Just when it seems as if the Siq will never end, you catch a glimpse of the most amazing site of Petra through an opening as wide as two horsemen abreast. The salmon-colored edifice stands 120 feet high, a stunning example of Hellenistic architecture with graceful Corinthian columns.
Although used as a royal tomb, the structure is called the Treasury. Legend has it that the 10-foot-high middle urn on the second level contains treasures of Egyptian pharaohs, says Schluntz. It is pockmarked from attempts to break open the solid stone urn with gunfire.
Of course, Indiana Jones fans will remember the famous facade from final scenes in the film "Indiana Jones and the Final Crusade." Burckhardt described his view of the Treasury as such:
"On the side of the perpendicular rock directly opposite to the issue of the main valley, an excavated mausoleum came in view, the situation and beauty of which are calculated to make an extraordinary impression upon the traveler."
That impression is seconded by the oohs and ahhs of today's visitors. The path continues to the right with smaller tombs studding the sandstone walls. Many of these feature the Nabataean characteristic of a crow-step decoration. What looks like a staircase is carved into the second floor of the facade. A little farther is the 8,000-seat amphitheater hewn from multicolored stone.
A stroll down the stone-paved, colonnaded main street of Roman Petra past ancient debris of what was once a marketplace leads to the courtyard of the Temple of Dushara. The only free-standing building in Petra, it is composed of large yellow sandstone blocks and is popularly known as the Qasr el-Bint Firaun (the castle of Pharaoh's daughter).
It is in this area that there was a garden, perhaps a swimming pool, and an entertainment hall for lavish banquets held by the Nabataean king. The classical writer Strabo, who received firsthand information from Athenodorus, the tutor to Augustus, described some of the activities here in the first century B.C.
"They form companies of 13 men each and two musicians to each company. The king in his great house holds many companies."
Settled today in front of the temple are the local bedouins some say may be descendants of the Nabataeans. They offer camel rides for tourists who squeal with surprise as the desert beasts struggle to their feet, jolting the rider forward and then backward.
Across the way is a recently excavated fifth-century Byzantine church, which helps archaeologists and historians learn more about the Byzantine chapter of Petra and the region.
"This is a very unique find, probably the best preserved church in southern Jordan," says Zbigniew Fiema, field director of the Petra Church Project. "It is magnificently decorated, telling us something of the economic standing of the people of the time."
The church is a basilica, divided into a nave and two side aisles with three inscribed semicircular recesses and three entrances on its western wall. The church complex includes a stone-paved courtyard and a baptistry. The baptismal font is sunk in a large square platform made of stones.
"This baptistry . . . certainly is one of the best preserved early-Christian baptistries in the Near East," says Fiema, now a fellow at the Dumbarton Oaks Center for Byzantine Studies in Washington, D.C.

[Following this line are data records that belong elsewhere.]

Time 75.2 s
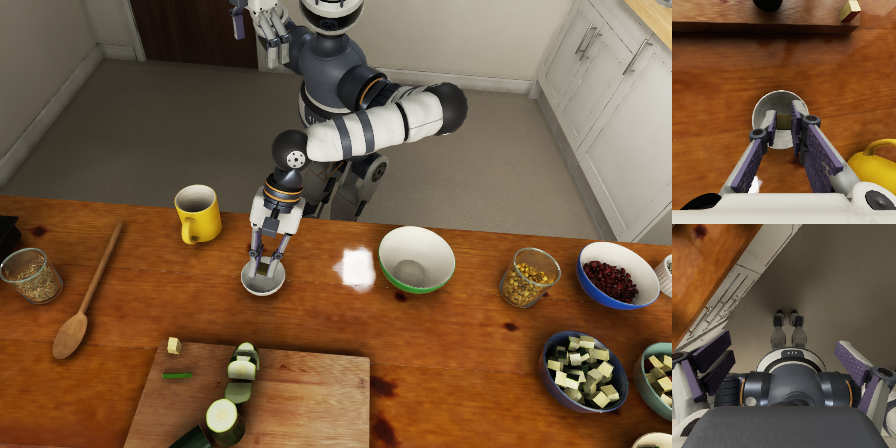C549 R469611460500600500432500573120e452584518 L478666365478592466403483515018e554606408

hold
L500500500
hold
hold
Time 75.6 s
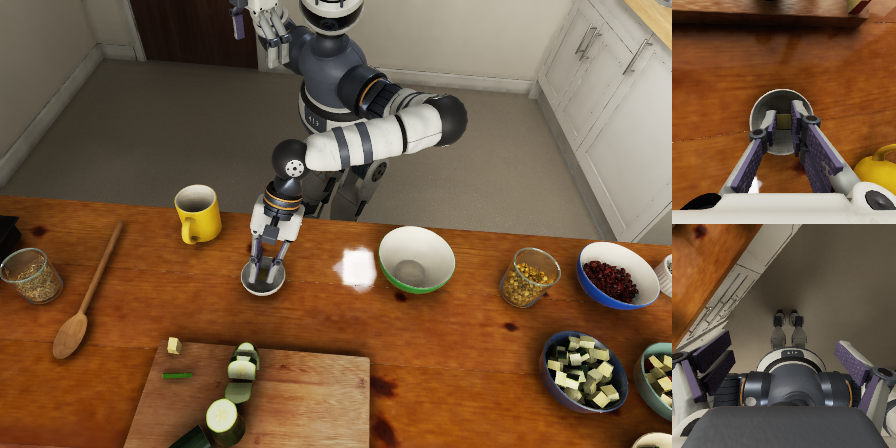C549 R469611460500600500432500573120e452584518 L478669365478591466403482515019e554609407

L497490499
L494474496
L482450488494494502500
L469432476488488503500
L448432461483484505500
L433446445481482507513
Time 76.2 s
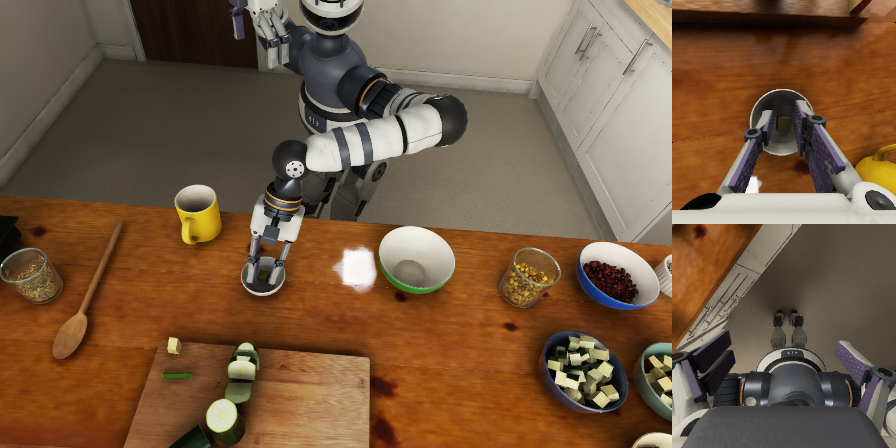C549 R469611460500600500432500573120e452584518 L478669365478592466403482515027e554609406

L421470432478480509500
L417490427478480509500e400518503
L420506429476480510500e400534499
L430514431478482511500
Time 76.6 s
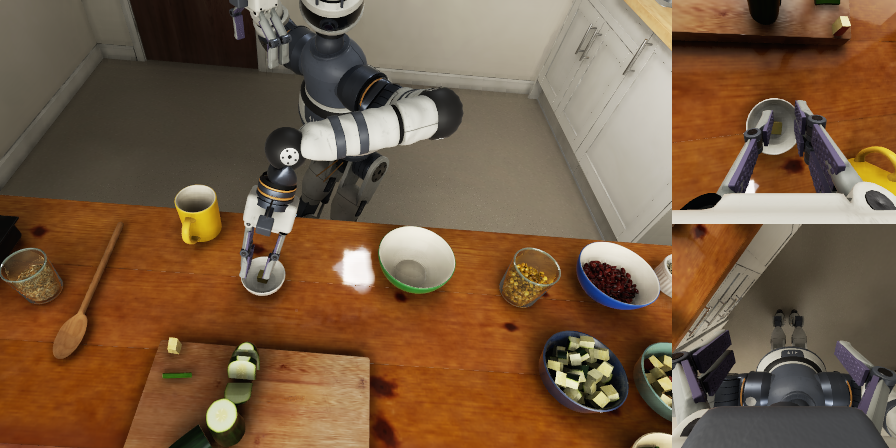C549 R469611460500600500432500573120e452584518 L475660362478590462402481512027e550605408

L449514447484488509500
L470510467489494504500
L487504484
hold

Perhaps the most impressive sight in the church is the preserved mosaic floors found on both aisles. Their style dates the floor patterns to the late fifth and early sixth centuries, Fiema says.
Three parallel rows of colorful disk-shaped mosaics depict native and exotic animals such as fish, birds and lions. The center mosaic panels represent human personifications of the Four Seasons, the Ocean, Earth and Wisdom.

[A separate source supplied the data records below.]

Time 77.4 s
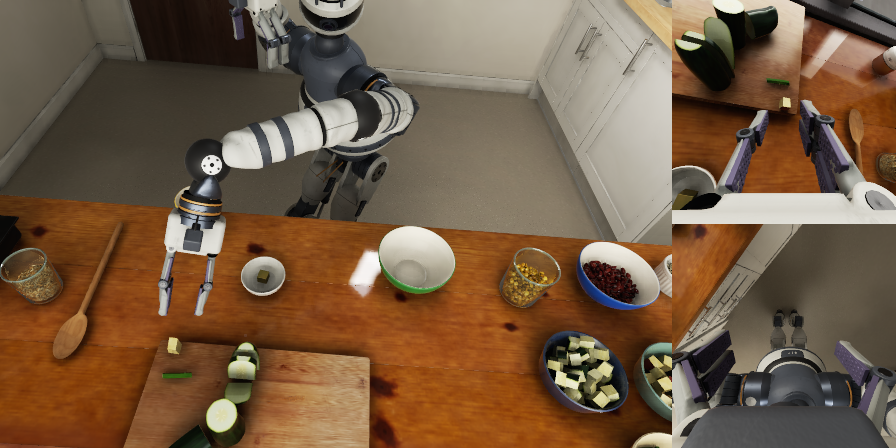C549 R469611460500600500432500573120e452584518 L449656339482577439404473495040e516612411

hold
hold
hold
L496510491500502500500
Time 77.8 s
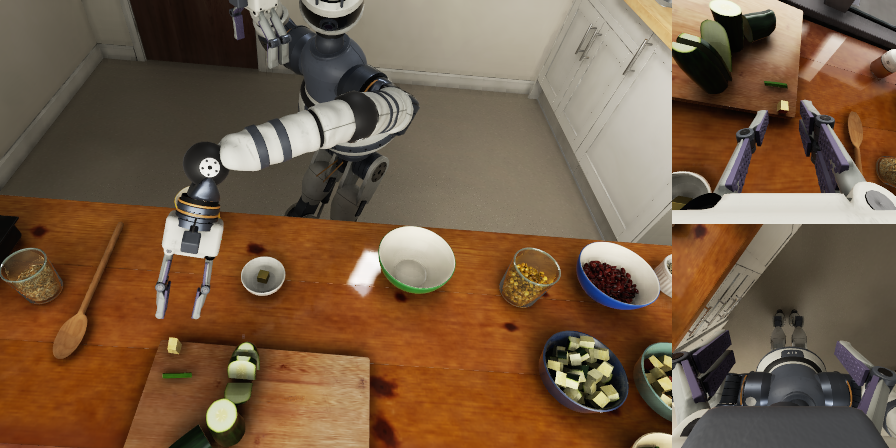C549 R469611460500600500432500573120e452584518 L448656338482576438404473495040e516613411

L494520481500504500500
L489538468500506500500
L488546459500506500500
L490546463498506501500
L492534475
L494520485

Papyrus scrolls found in the church were carbonized in a fire and are the largest grouping of ancient texts ever found in Jordan. The texts that date to the sixth century are being deciphered by a joint project of the University of Michigan and the Finnish Academy.
"There are thousands of fragments. It's like a big jigsaw puzzle," says Traianos Gagos, a Michigan classical-studies professor. Some of the legible script shows aspects of daily life such as contractual agreements dealing with loans, land sales, inheritance and taxes.